Comprehensive Analysis of the Canonical and Non-canonical Wnt Signaling Pathways in Gastric Cancer.

Abstract

Previous studies showed that dysregulation of Wnt signaling by gene mutation and abnormal gene expression is one of the causative factors for gastric cancer (GC). So far, a systematic and comprehensive analysis of gene mutation, gene expression, and DNA methylation profiles of the Wnt pathway associated with gastric carcinogenesis, however, has not yet been reported. To this end, we investigated all the above-mentioned genetic alterations associated with the canonical and non-canonical Wnt pathways in GC tumors, in order to understand the molecular mechanism underlying gastric carcinogenesis. The information on gene mutations and expression was obtained from data resources, such as TCGA, GSEA, and TCGA-STAD, and was analyzed with the cBioPortal platform.
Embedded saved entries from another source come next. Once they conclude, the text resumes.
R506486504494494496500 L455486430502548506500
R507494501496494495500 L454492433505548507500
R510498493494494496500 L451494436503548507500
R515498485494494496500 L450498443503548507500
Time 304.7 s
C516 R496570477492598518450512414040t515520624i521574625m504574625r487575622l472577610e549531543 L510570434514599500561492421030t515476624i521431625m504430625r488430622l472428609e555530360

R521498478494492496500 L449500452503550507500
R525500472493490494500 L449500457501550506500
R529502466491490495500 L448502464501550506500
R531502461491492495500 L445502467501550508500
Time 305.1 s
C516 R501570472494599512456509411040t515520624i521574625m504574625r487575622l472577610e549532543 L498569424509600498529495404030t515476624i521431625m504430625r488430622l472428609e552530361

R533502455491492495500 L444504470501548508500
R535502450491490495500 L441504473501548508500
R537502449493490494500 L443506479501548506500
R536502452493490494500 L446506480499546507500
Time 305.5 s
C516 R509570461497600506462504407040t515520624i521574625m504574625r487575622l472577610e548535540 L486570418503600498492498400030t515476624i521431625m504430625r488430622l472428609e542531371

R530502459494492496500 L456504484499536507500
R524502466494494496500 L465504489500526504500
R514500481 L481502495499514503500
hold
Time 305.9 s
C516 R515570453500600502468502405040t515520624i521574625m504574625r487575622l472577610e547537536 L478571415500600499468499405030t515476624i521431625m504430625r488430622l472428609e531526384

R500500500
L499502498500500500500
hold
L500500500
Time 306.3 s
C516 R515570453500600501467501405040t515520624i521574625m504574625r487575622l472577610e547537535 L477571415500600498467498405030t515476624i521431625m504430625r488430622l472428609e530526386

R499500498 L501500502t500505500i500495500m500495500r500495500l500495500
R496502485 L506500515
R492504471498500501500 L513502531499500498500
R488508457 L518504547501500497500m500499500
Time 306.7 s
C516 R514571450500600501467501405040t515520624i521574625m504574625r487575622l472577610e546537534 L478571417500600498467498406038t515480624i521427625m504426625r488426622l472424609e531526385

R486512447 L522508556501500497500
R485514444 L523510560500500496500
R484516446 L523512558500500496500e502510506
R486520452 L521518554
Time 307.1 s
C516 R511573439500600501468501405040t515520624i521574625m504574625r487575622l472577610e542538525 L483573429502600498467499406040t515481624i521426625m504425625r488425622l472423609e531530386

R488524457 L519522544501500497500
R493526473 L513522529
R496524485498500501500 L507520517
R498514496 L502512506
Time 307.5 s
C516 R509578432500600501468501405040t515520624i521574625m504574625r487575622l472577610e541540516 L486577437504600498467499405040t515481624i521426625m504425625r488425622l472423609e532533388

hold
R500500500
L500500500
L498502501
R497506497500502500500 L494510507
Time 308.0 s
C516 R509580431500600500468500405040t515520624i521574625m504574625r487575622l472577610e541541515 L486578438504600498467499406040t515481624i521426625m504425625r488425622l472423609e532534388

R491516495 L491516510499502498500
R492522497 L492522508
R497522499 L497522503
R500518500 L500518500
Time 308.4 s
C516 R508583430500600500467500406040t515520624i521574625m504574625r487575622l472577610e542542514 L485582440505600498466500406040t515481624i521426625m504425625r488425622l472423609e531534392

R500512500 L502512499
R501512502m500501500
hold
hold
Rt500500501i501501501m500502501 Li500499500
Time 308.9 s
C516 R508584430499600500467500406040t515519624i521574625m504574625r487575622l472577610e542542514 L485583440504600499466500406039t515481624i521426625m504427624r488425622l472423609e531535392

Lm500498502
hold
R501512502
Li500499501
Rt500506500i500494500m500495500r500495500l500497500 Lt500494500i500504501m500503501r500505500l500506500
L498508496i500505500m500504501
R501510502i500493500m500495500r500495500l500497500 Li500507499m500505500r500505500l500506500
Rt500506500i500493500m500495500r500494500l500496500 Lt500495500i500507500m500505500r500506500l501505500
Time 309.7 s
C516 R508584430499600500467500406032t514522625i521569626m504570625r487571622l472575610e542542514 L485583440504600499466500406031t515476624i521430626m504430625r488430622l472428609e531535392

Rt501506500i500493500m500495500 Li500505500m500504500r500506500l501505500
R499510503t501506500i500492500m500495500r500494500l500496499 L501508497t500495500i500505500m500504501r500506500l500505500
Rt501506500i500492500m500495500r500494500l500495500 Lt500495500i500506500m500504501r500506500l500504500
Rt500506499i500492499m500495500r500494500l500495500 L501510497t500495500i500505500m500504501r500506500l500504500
We also performed in vitro analysis on DDK2 gene, a Wnt inhibitor, to characterize its role in GC tumor cells. We found that gene mutations of 43 Wnt genes and abnormal expression of 13 Wnt genes occurred at a high frequency in GC tumors, and gene amplification and deletion are the major mutation types. Clusters of DNA methylation associated with Wnt signaling genes and GC tumors were also revealed, and a significant increase in β-catenin activity was found in the hypermethylated group of GC tumors. In addition, overexpression of DKK2 gene significantly inhibited multiple biological processes of the GC cells, including their growth, clonal forming, migration, and invasion ability, and induced apoptosis of the GC cells. Our current study suggested that gene mutation, abnormal gene expression, and altered DNA methylation profiles associated with the Wnt signaling may play an important role in gastric carcinogenesis, and DKK2 gene may act as a tumor suppressor in gastric cells.